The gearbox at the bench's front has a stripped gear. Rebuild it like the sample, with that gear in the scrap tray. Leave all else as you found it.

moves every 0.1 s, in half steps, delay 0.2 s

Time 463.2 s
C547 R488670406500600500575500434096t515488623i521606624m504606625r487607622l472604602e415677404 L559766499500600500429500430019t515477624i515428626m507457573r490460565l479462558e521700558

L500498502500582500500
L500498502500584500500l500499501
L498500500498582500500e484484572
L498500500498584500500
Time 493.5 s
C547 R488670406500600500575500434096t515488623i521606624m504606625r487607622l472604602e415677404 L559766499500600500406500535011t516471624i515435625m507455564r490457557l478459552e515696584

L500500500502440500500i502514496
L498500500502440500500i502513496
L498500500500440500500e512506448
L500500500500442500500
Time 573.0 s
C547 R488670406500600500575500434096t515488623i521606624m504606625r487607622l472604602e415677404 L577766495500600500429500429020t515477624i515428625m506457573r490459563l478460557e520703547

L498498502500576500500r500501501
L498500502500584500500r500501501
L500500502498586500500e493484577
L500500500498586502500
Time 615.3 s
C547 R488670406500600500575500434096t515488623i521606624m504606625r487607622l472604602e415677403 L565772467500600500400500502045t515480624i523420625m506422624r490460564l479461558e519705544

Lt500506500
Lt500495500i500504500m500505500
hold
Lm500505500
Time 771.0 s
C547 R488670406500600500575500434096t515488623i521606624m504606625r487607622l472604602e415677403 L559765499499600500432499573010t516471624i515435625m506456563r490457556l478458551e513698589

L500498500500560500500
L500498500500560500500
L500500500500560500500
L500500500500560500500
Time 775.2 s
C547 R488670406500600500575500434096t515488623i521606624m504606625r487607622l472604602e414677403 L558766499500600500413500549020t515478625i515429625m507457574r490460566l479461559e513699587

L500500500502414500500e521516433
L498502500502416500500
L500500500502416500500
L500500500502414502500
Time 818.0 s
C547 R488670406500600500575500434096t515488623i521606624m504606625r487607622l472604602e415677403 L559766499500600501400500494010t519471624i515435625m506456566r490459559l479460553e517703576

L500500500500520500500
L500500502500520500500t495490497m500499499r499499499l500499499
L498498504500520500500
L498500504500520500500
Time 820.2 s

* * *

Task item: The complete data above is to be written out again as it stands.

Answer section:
The gearbox at the bench's front has a stripped gear. Rebuild it like the sample, with that gear in the scrap tray. Leave all else as you found it.

moves every 0.1 s, in half steps, delay 0.2 s

Time 463.2 s
C547 R488670406500600500575500434096t515488623i521606624m504606625r487607622l472604602e415677404 L559766499500600500429500430019t515477624i515428626m507457573r490460565l479462558e521700558

L500498502500582500500
L500498502500584500500l500499501
L498500500498582500500e484484572
L498500500498584500500
Time 493.5 s
C547 R488670406500600500575500434096t515488623i521606624m504606625r487607622l472604602e415677404 L559766499500600500406500535011t516471624i515435625m507455564r490457557l478459552e515696584

L500500500502440500500i502514496
L498500500502440500500i502513496
L498500500500440500500e512506448
L500500500500442500500
Time 573.0 s
C547 R488670406500600500575500434096t515488623i521606624m504606625r487607622l472604602e415677404 L577766495500600500429500429020t515477624i515428625m506457573r490459563l478460557e520703547

L498498502500576500500r500501501
L498500502500584500500r500501501
L500500502498586500500e493484577
L500500500498586502500
Time 615.3 s
C547 R488670406500600500575500434096t515488623i521606624m504606625r487607622l472604602e415677403 L565772467500600500400500502045t515480624i523420625m506422624r490460564l479461558e519705544

Lt500506500
Lt500495500i500504500m500505500
hold
Lm500505500
Time 771.0 s
C547 R488670406500600500575500434096t515488623i521606624m504606625r487607622l472604602e415677403 L559765499499600500432499573010t516471624i515435625m506456563r490457556l478458551e513698589

L500498500500560500500
L500498500500560500500
L500500500500560500500
L500500500500560500500
Time 775.2 s
C547 R488670406500600500575500434096t515488623i521606624m504606625r487607622l472604602e414677403 L558766499500600500413500549020t515478625i515429625m507457574r490460566l479461559e513699587

L500500500502414500500e521516433
L498502500502416500500
L500500500502416500500
L500500500502414502500
Time 818.0 s
C547 R488670406500600500575500434096t515488623i521606624m504606625r487607622l472604602e415677403 L559766499500600501400500494010t519471624i515435625m506456566r490459559l479460553e517703576

L500500500500520500500
L500500502500520500500t495490497m500499499r499499499l500499499
L498498504500520500500
L498500504500520500500
Time 820.2 s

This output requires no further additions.